April 20, 2004
"This is another significant step forward in our effort to commercialize our North Slope gas," Murkowski said. "TransCanada holds federal authorizations including the right-of-way lease to construct the line through Alaska, as well as the right to build the line through Canada. TransCanada is clearly one key part of the equation for the project. We look forward to taking action on its state right-of-way application, as well as entering into negotiations with TransCanada under the Stranded Gas Act."
Once a right-of-way lease has been issued by the state, and commercial arrangements for the project are adequate to support its financing, TransCanada has indicated it would be prepared to convey the right-of-way lease to the entity that would become the commercial developer of the project in Alaska. That entity would need to enter into an exclusive interconnection agreement with TransCanada to connect to its pipeline system at the Alaska/Yukon border.

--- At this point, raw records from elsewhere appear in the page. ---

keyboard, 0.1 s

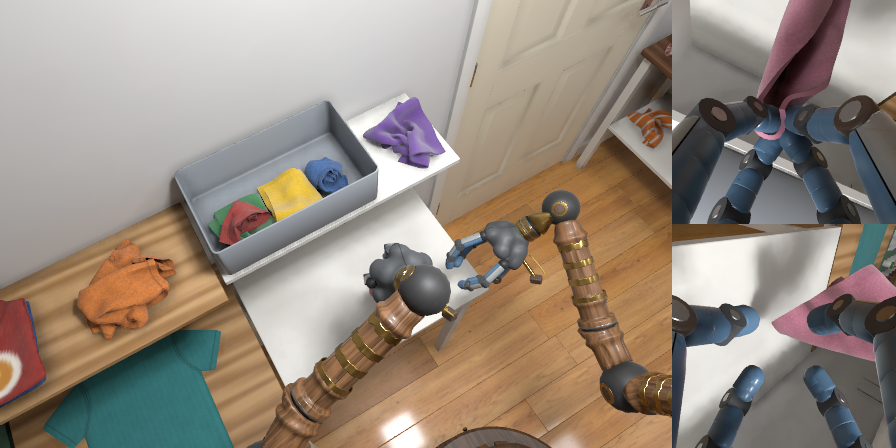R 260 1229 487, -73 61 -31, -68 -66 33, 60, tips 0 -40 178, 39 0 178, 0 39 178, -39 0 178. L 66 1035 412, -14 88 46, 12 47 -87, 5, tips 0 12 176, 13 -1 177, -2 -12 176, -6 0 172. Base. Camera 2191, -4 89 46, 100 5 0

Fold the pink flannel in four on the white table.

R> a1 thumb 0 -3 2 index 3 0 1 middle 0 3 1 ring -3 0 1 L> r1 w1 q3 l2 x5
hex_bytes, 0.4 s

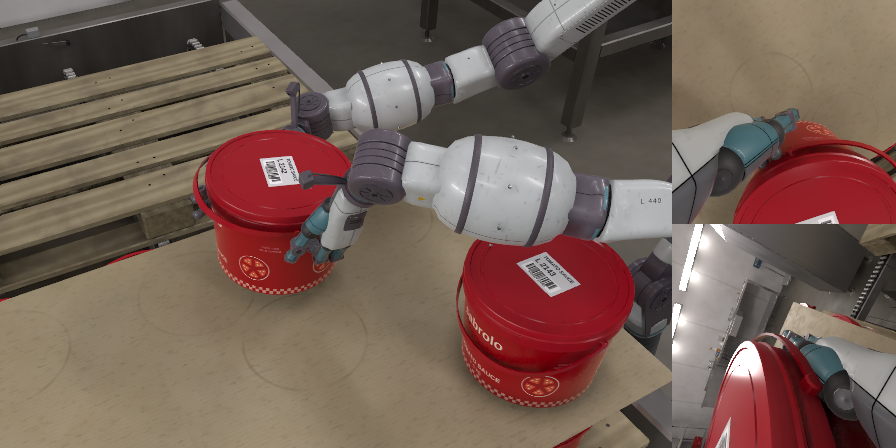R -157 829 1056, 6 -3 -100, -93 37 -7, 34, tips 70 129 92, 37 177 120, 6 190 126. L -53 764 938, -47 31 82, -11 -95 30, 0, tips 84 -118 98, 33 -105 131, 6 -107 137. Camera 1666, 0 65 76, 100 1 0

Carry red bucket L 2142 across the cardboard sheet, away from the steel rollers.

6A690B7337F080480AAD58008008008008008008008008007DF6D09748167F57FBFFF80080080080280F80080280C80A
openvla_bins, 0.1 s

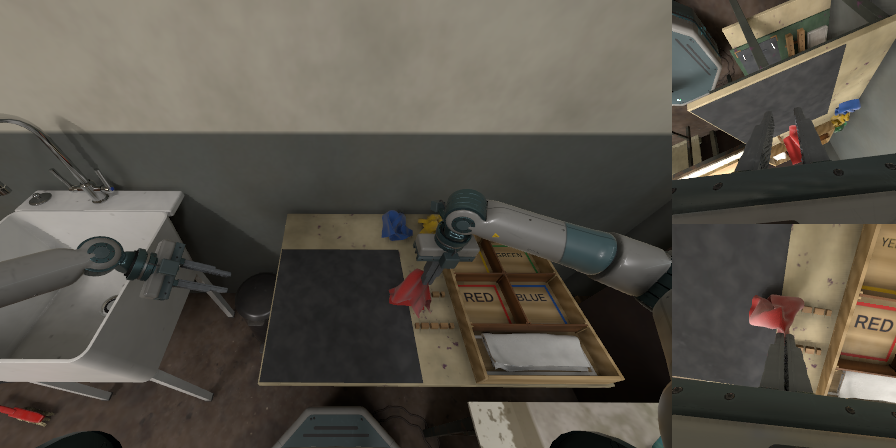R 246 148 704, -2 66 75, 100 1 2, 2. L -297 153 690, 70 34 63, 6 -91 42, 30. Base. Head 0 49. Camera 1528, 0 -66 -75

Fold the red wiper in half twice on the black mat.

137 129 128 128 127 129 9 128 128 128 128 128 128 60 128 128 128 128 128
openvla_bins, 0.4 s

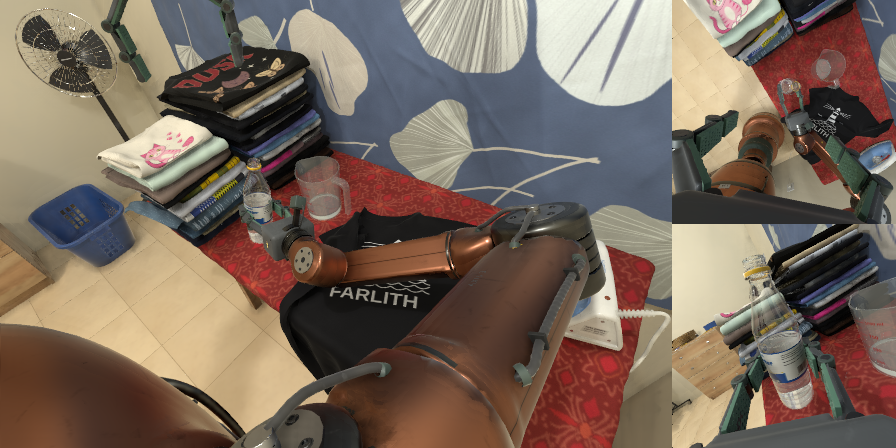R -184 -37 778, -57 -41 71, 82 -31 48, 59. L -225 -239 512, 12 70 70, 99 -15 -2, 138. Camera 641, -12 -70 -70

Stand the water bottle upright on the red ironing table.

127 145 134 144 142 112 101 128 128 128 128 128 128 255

TransCanada has indicated its willingness to assume leadership of the Alaska segment of the project as an independent pipeline sponsor. In the MOU, the state and TransCanada recognize the critical importance of the state's timely resolution with the North Slope producers of upstream issues related to the project.
TransCanada also has agreed in the MOU to reimburse the State of Alaska the costs associated with processing the right-of-way agreement, as well as to reimburse up to $1.5 million in processing costs associated with the Stranded Gas Act application. TransCanada has also indicated a willingness to accept Alaska partners in the development of the natural gas pipeline project.